(1.) This is an appeal against an order of a Subordinate Judge of Gaya refusing to set aside under Order 9, Rule 13 a mortgage decree which according to the appellant was ex parte against him but has been held by the learned Subordinate Judge not to be so. The suit in which the decree sought to be set aside was passed was to enforce a simple mortgage for Rs. 2,250 executed by Basudev Narayan Singh, defendant 1 of the suit, as karta of the family on 7 September 1917, and was among others against his two brothers Lal Narayan Singh and the appellant Kedar Nath Singh, who were defendants 2 and 3 in the suit. Defendant 4 was the minor son of defendant 2 and the other defendants as usual were impleaded as being interested in the mortgaged properties. By the time the suit was instituted the mortgage debt had swelled to a large amount, but only Rs. 17,000 was claimed, as the entire amount due could not be realized from the mortgaged properties. Defendant 1 did not enter appearance. Defendant 2 filed a written statement and appeared off and on, but as it appears from the order sheet was not present nor was he represented at least for some time during the trial of the suit which seems to have been mainly contested by defendants 13 to 15 who were subsequent transferees of the mortgaged properties or of some of them. Defendant 3, who is the appellant before us and seeks to have the decree set aside, was impleaded as a minor under the guardianship of defendant 1, his elder brother. As defendant 1 did not appear, a guardian ad litem was appointed for this defendant who filed a written statement. Thereafter it is not clear what steps this guardian ad litem took on behalf of defendant 3, but in the heading of the judgment his name appears as appearing for defendant 3. However, the suit proceeded to trial and a preliminary decree was passed on 30 January 1932.
(2.) The decree drawn up recites that it is inter partes against defendant 3 also. Final decree was passed on 17 February 1933. Execution was taken out on 5th December 1933 (Execution Case No. 403 of 1933). Notices were issued perhaps under Order 21, Rule 66, and one such notice was probably served upon defendant 3 Be that as it may, it appears that on 15 January 1934, he appeared in the execution case and applied for time. Thereafter, on 25 January 1934, he applied for inspection of the records of the suit, and on 24 February 1934, filed the present application for setting aside the decree which having been rejected the present appeal has been preferred. The learned Subordinate Judge found (1) that when the suit was instituted defendant 3 was a major and not a minor as described in the plaint, and though the fact of majority of defendant 3 was known or ought to have been known to the plaintiffs they described him as a minor not intentionally but perhaps inadvertently; (2) that notices were properly served upon defendants 1 and 2 and so was the notice on the guardian of defendant 3 nominated by the plaintiffs, namely defendant 1; (3) that defendant 3 must be presumed to have knowledge of the suit though not of the decree; and (4) that the application was not barred by limitation.

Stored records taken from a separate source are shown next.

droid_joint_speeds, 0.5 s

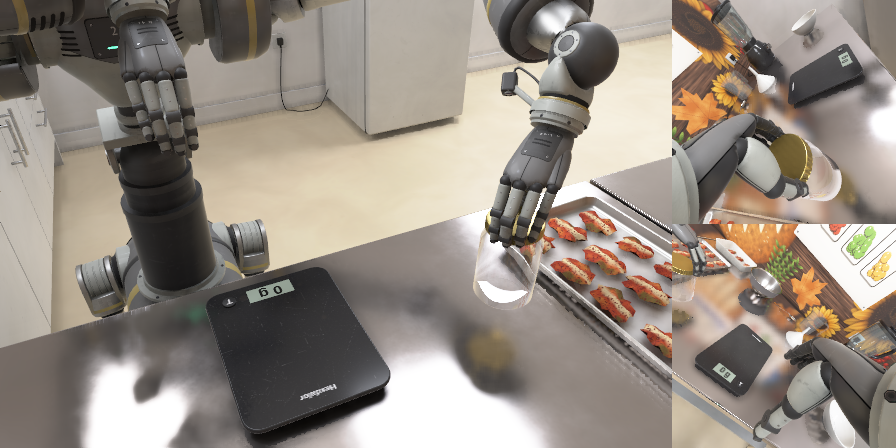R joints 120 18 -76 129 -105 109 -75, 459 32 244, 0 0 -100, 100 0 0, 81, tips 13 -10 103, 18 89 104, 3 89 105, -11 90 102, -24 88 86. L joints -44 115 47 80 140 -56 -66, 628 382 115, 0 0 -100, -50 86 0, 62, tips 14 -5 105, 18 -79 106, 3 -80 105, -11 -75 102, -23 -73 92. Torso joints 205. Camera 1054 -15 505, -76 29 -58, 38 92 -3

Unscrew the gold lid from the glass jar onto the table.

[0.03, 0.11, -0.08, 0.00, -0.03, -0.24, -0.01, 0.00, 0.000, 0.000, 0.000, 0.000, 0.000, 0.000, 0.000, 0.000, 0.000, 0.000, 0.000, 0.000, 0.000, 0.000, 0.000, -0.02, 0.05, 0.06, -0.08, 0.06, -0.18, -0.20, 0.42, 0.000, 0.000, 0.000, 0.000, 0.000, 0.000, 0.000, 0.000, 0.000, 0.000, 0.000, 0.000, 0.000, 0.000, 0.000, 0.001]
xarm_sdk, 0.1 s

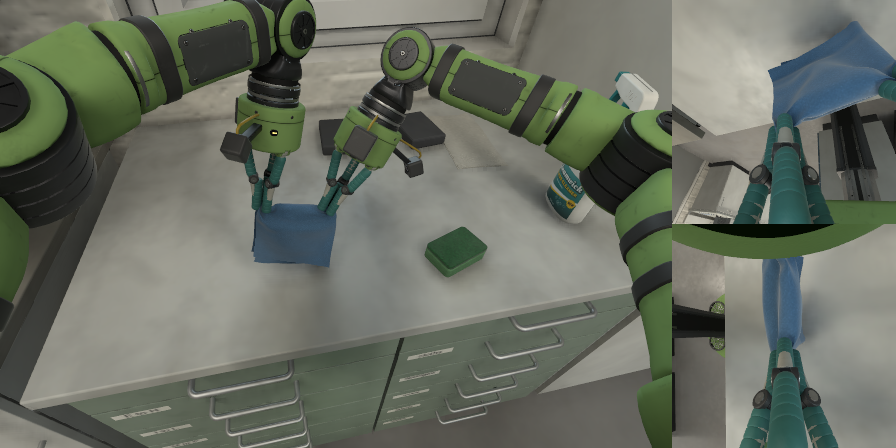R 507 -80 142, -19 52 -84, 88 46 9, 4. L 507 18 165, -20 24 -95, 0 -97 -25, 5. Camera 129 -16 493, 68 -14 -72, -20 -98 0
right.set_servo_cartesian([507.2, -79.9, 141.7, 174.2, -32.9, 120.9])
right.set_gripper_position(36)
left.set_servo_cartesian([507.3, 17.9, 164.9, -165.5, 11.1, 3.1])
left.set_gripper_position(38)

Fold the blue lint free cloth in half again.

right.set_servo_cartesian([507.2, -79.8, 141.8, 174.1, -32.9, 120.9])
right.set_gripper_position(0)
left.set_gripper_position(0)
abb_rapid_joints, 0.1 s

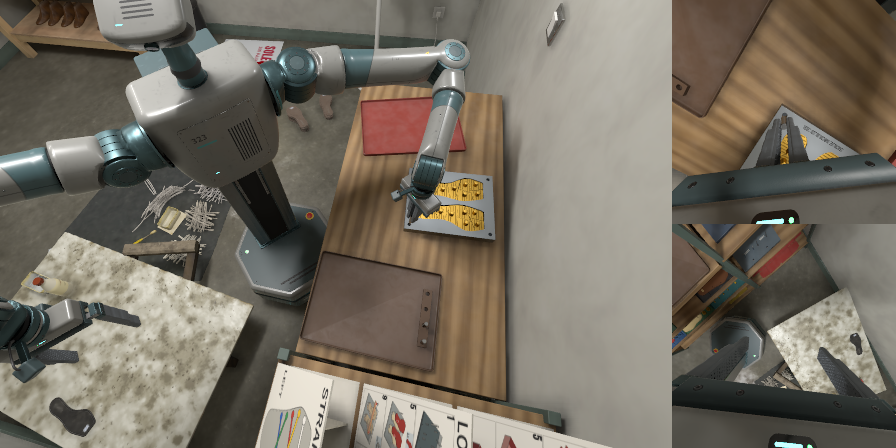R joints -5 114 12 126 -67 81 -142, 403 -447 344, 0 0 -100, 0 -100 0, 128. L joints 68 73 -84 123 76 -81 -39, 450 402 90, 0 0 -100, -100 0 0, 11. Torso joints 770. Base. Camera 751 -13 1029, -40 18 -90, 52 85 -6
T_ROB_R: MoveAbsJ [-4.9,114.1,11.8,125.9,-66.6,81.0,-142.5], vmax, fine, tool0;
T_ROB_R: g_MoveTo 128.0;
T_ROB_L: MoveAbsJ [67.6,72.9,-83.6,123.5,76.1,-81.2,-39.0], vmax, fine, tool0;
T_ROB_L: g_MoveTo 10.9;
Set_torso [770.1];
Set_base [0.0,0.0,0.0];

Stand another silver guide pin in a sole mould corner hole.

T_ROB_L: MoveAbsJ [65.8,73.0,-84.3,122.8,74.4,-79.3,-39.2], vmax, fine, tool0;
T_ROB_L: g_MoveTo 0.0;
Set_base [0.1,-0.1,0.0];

(3.) He has however refused to set aside the decree on the ground that it was not ex parte in form against the appellant, and therefore Order 9, Rule 13 had no application. He declined to exercise his inherent power under Section 151, Civil P. C, on the ground that there was no equity in favour of the applicant as he all along had full knowledge of the suit. He has referred to certain decisions which are to the effect that if a man, who is really a major, is sued as a minor, and he stands by and takes no steps, the decree passed in the suit is binding upon him. We are however not concerned with the question whether the decree is binding upon the appellant but whether he is entitled to have it set aside under Order 9, Rule 13. An ex parte decree though liable to be set aside is nevertheless binding as long as it is not set aside and cannot be collaterally questioned. The binding character of the decree necessitates steps for setting it aside. None of the cases relied upon by the learned Subordinate Judge lays down that the decree passed under such circumstances cannot, if a proper case be made out, be set aside.